1.rebalance如何做的?[client端]
结论
如果consumer的个数小于messagequeue的个数,会存在有的consumer是空闲的,每次有新的consumer加入或者移除都会重新分配消息队列
集群模式下的分配逻辑是AllocateMessageQueueAveragely.allocate
//currentCID是consumerId
// 平均分配
int index = cidAll.indexOf(currentCID); // 第几个consumer。
int mod = mqAll.size() % cidAll.size(); // 余数,即多少消息队列无法平均分配。
int averageSize =
mqAll.size() <= cidAll.size() ? 1 : (mod > 0 && index < mod ? mqAll.size() / cidAll.size()
+ 1 : mqAll.size() / cidAll.size());
// 有余数的情况下,[0, mod) 平分余数,即每consumer多分配一个节点;第index开始,跳过前mod余数。
int startIndex = (mod > 0 && index < mod) ? index * averageSize : index * averageSize + mod;
// 分配队列数量。

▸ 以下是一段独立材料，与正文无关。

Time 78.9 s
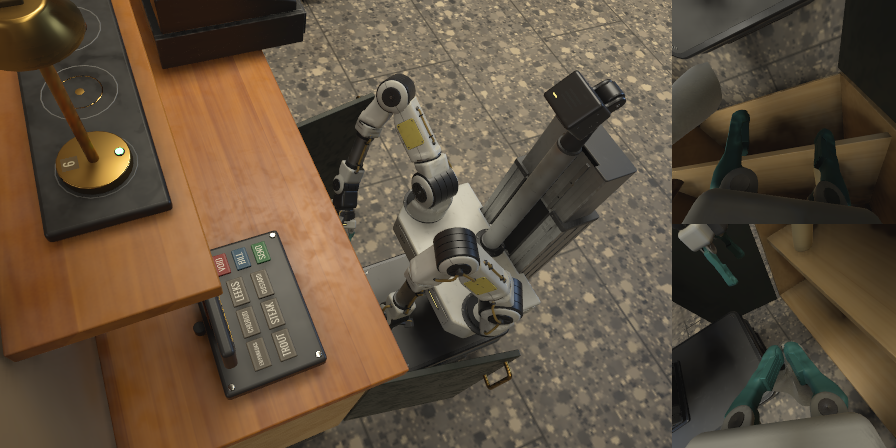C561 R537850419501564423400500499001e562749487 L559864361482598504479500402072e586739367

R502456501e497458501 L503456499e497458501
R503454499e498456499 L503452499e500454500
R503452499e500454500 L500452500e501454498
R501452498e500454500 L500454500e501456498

之所以要Math.min()的原因是,mqAll.size() <= cidAll.size(),部分consumer分配不到消费队列。
int range = Math.min(averageSize, mqAll.size() - startIndex);
for (int i = 0; i < range; i++) {
result.add(mqAll.get((startIndex + i) % mqAll.size()));
}
return result;
逻辑
DefaultMQPushConsumerImpl类
// 设置负载均衡器
this.rebalanceImpl.setConsumerGroup(this.defaultMQPushConsumer.getConsumerGroup());
this.rebalanceImpl.setMessageModel(this.defaultMQPushConsumer.getMessageModel());
this.rebalanceImpl.setAllocateMessageQueueStrategy(this.defaultMQPushConsumer.getAllocateMessageQueueStrategy());
this.rebalanceImpl.setmQClientFactory(this.mQClientFactory);
mQClientFactory.start();[MQClientInstance类型]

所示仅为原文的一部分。